Large KBB manufacturers/retailers online digital objectives/goals are, and have always been, typically measured by more high level behaviour and analytical funnels:

  • Brochure downloads
  • White paper views
  • Product samples
  • Technical help
  • Customer advice
  • Re-seller forwarding
  • Measurement/specification tools 
  • Instruction guides/data sheets
  • Event marketing 

Whilst I'd never suggest that you avoid developing a base strategy without some core KPI's to measure, Its clear that many and larger outfits tend to miss out on 'being social'. The 'being human' aspect gets lost. 

Numbers without relationship.

Too often I see a reliance in social media marketing on the basic numbers. ie. how many followers do we have this month? A question you hear/ask regularly? Follower count can only ever be a general stat unless the absolute campaign objective is to gain followers. 

What I've seen through 10 years of marketing and social media campaign management is the unwritten rule that, as a brand manager immersed in every marketing outreach channel, the relationship - the 'being social' element is absolutely crucial. 

  • Like your customers activity - if you genuinely like it. 
  • Comment regularly if your comment is genuine and constructive. 
  • If you have a network of followers using/building with your product then let them know your thoughts on their work. You'll be amazed who else reads your comments and remembers your brand. 
  • Ask for their feedback on your products. Empower their status and gain valuable product insight - ever so valuable for any future NPD projects

Be the brand that communicates as a person because your competition likely won't. Certainly in the b2b kbb sector there exists a massive gap in skills as traditional marketeers still rule and, to quote Seth Godin's tremendous book, Linchpin, don't invest in 'emotional labour'. There is a 'safeness' to rely on the cogs of analytics. The new digital generation customer wants to trust people who live and breathe the brand for all its good and not so good points.

Personas work both ways

Constructing a 'tree' of persona and comms channels is traditional and very common practice in most marketing teams.
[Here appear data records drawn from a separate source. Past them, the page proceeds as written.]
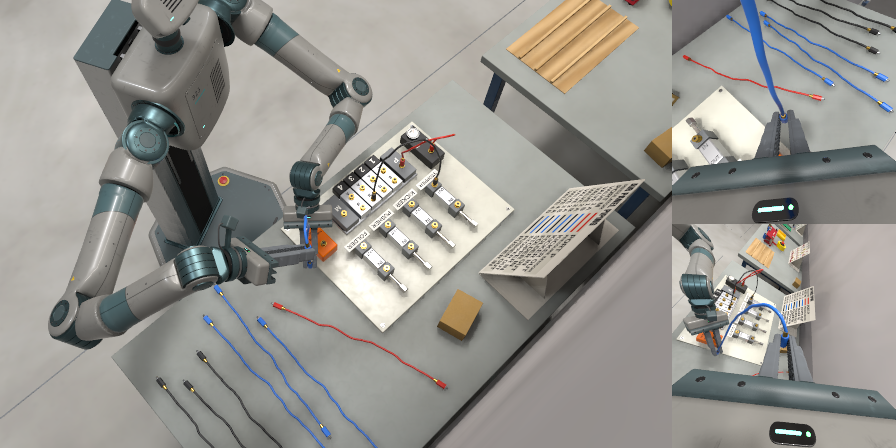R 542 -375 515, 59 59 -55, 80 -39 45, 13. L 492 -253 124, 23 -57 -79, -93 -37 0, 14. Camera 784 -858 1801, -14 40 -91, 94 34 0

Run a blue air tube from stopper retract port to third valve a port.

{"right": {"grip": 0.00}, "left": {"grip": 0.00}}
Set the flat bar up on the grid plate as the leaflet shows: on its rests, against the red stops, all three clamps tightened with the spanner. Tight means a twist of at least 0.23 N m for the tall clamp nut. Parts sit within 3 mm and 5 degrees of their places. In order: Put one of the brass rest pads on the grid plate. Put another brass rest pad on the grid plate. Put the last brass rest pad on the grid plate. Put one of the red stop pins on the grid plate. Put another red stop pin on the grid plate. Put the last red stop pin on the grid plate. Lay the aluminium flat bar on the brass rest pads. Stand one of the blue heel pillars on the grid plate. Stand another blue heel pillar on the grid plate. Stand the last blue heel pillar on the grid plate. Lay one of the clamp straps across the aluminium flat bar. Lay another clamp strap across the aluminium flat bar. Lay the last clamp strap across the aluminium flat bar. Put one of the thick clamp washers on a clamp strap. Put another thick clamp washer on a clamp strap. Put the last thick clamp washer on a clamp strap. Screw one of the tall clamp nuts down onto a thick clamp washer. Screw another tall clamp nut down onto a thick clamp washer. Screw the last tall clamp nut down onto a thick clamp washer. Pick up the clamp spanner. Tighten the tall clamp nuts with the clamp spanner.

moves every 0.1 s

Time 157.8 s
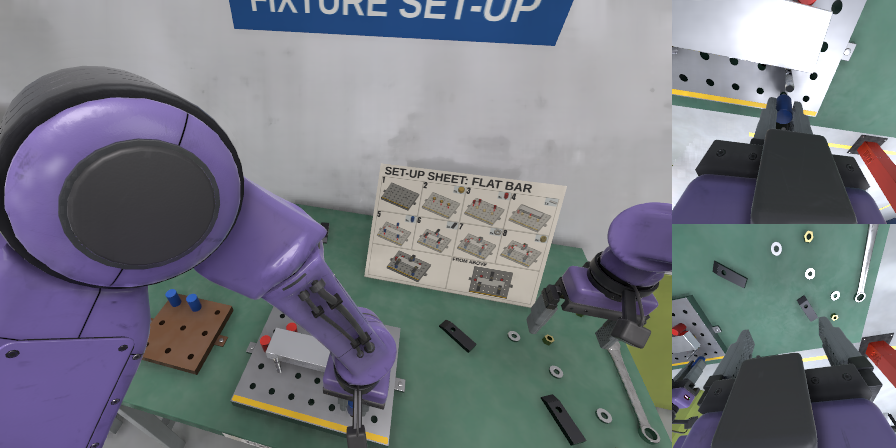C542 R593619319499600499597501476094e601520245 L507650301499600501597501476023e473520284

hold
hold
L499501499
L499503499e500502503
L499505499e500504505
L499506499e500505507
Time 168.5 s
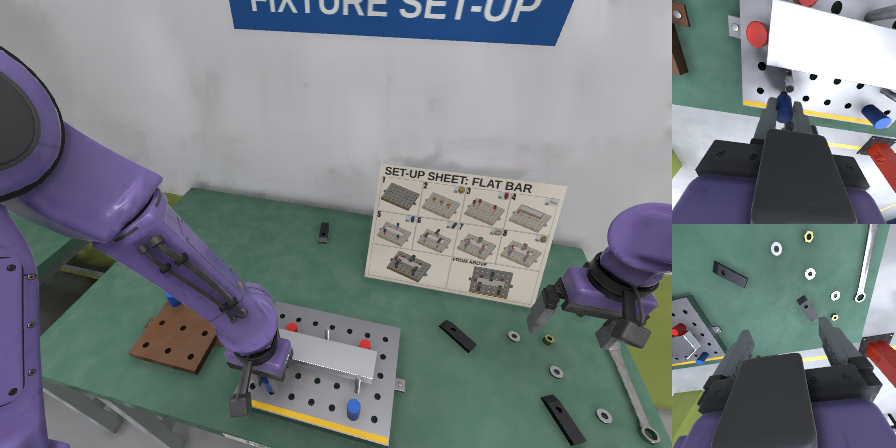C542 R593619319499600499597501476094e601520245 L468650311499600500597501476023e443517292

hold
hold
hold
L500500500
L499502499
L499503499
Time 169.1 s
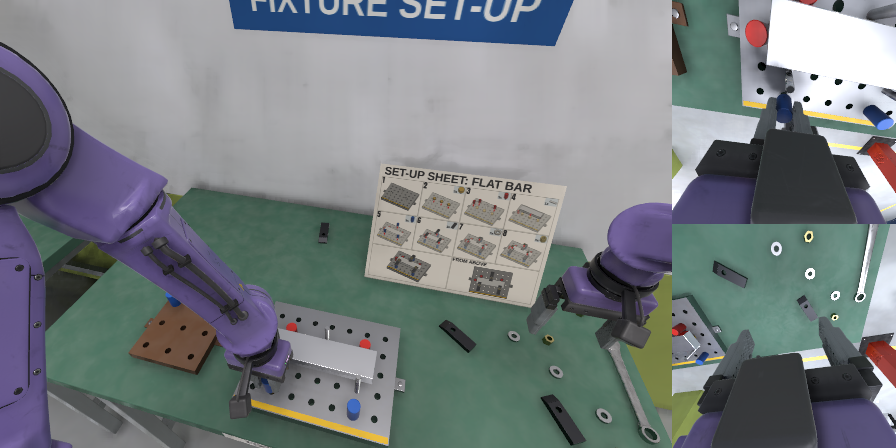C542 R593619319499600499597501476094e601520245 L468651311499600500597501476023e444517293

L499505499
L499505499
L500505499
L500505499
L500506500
The construction and kbb market is a fine example

  • The consumer (split across varying age groups)
  • The Sales Director
  • The QS
  • The Architect
  • The Retailer
  • The Specifier
  • etc...

Social media is no exception and with the increasing depth of link tagging and schema markup its incredibly powerful and helps define both comms delivery type. 

Note: All your customers and suppliers have labelled your brand in exactly the same way!